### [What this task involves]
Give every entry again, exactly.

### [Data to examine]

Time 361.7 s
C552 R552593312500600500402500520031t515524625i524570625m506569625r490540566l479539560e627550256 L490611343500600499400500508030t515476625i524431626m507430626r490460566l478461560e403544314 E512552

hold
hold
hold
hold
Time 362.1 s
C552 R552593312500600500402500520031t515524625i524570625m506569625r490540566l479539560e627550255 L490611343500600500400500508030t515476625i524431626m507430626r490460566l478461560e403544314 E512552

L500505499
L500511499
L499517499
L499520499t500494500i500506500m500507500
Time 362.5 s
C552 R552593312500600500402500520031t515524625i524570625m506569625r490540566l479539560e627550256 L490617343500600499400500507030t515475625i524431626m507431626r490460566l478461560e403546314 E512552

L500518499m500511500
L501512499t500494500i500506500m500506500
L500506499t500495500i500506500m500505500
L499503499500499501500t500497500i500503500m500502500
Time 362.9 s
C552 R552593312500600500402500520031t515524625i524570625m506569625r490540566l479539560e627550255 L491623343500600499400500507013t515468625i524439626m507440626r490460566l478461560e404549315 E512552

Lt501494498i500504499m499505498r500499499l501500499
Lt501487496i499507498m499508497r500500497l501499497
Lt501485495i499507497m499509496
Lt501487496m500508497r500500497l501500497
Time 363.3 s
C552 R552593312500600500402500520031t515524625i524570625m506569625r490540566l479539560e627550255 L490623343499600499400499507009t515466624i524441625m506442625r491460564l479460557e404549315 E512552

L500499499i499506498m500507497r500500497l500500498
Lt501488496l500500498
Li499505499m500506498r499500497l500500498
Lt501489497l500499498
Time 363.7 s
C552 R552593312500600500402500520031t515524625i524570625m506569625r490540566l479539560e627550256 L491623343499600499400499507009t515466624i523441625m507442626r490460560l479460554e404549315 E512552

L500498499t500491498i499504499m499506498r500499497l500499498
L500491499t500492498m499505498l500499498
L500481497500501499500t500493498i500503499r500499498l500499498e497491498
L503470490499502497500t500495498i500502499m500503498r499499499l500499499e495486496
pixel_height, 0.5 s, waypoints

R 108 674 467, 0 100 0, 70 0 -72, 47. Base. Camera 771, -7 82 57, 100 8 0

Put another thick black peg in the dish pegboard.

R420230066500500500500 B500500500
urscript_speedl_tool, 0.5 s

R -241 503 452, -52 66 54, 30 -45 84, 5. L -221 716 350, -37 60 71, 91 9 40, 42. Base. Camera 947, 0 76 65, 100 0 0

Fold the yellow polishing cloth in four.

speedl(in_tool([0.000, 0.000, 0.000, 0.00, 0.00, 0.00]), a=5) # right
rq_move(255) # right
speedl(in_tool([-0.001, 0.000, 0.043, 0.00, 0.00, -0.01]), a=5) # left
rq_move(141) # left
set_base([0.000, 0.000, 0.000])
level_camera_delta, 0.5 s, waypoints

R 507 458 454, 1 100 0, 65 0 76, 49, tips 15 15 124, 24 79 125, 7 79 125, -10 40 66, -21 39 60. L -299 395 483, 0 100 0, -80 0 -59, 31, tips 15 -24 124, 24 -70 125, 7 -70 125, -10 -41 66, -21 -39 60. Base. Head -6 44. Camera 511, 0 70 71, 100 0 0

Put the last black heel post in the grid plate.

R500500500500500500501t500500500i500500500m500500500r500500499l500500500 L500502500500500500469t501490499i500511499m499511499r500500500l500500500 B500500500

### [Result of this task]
Time 361.7 s
C552 R552593312500600500402500520031t515524625i524570625m506569625r490540566l479539560e627550256 L490611343500600499400500508030t515476625i524431626m507430626r490460566l478461560e403544314 E512552

hold
hold
hold
hold
Time 362.1 s
C552 R552593312500600500402500520031t515524625i524570625m506569625r490540566l479539560e627550255 L490611343500600500400500508030t515476625i524431626m507430626r490460566l478461560e403544314 E512552

L500505499
L500511499
L499517499
L499520499t500494500i500506500m500507500
Time 362.5 s
C552 R552593312500600500402500520031t515524625i524570625m506569625r490540566l479539560e627550256 L490617343500600499400500507030t515475625i524431626m507431626r490460566l478461560e403546314 E512552

L500518499m500511500
L501512499t500494500i500506500m500506500
L500506499t500495500i500506500m500505500
L499503499500499501500t500497500i500503500m500502500
Time 362.9 s
C552 R552593312500600500402500520031t515524625i524570625m506569625r490540566l479539560e627550255 L491623343500600499400500507013t515468625i524439626m507440626r490460566l478461560e404549315 E512552

Lt501494498i500504499m499505498r500499499l501500499
Lt501487496i499507498m499508497r500500497l501499497
Lt501485495i499507497m499509496
Lt501487496m500508497r500500497l501500497
Time 363.3 s
C552 R552593312500600500402500520031t515524625i524570625m506569625r490540566l479539560e627550255 L490623343499600499400499507009t515466624i524441625m506442625r491460564l479460557e404549315 E512552

L500499499i499506498m500507497r500500497l500500498
Lt501488496l500500498
Li499505499m500506498r499500497l500500498
Lt501489497l500499498
Time 363.7 s
C552 R552593312500600500402500520031t515524625i524570625m506569625r490540566l479539560e627550256 L491623343499600499400499507009t515466624i523441625m507442626r490460560l479460554e404549315 E512552

L500498499t500491498i499504499m499506498r500499497l500499498
L500491499t500492498m499505498l500499498
L500481497500501499500t500493498i500503499r500499498l500499498e497491498
L503470490499502497500t500495498i500502499m500503498r499499499l500499499e495486496
pixel_height, 0.5 s, waypoints

R 108 674 467, 0 100 0, 70 0 -72, 47. Base. Camera 771, -7 82 57, 100 8 0

Put another thick black peg in the dish pegboard.

R420230066500500500500 B500500500
urscript_speedl_tool, 0.5 s

R -241 503 452, -52 66 54, 30 -45 84, 5. L -221 716 350, -37 60 71, 91 9 40, 42. Base. Camera 947, 0 76 65, 100 0 0

Fold the yellow polishing cloth in four.

speedl(in_tool([0.000, 0.000, 0.000, 0.00, 0.00, 0.00]), a=5) # right
rq_move(255) # right
speedl(in_tool([-0.001, 0.000, 0.043, 0.00, 0.00, -0.01]), a=5) # left
rq_move(141) # left
set_base([0.000, 0.000, 0.000])
level_camera_delta, 0.5 s, waypoints

R 507 458 454, 1 100 0, 65 0 76, 49, tips 15 15 124, 24 79 125, 7 79 125, -10 40 66, -21 39 60. L -299 395 483, 0 100 0, -80 0 -59, 31, tips 15 -24 124, 24 -70 125, 7 -70 125, -10 -41 66, -21 -39 60. Base. Head -6 44. Camera 511, 0 70 71, 100 0 0

Put the last black heel post in the grid plate.

R500500500500500500501t500500500i500500500m500500500r500500499l500500500 L500502500500500500469t501490499i500511499m499511499r500500500l500500500 B500500500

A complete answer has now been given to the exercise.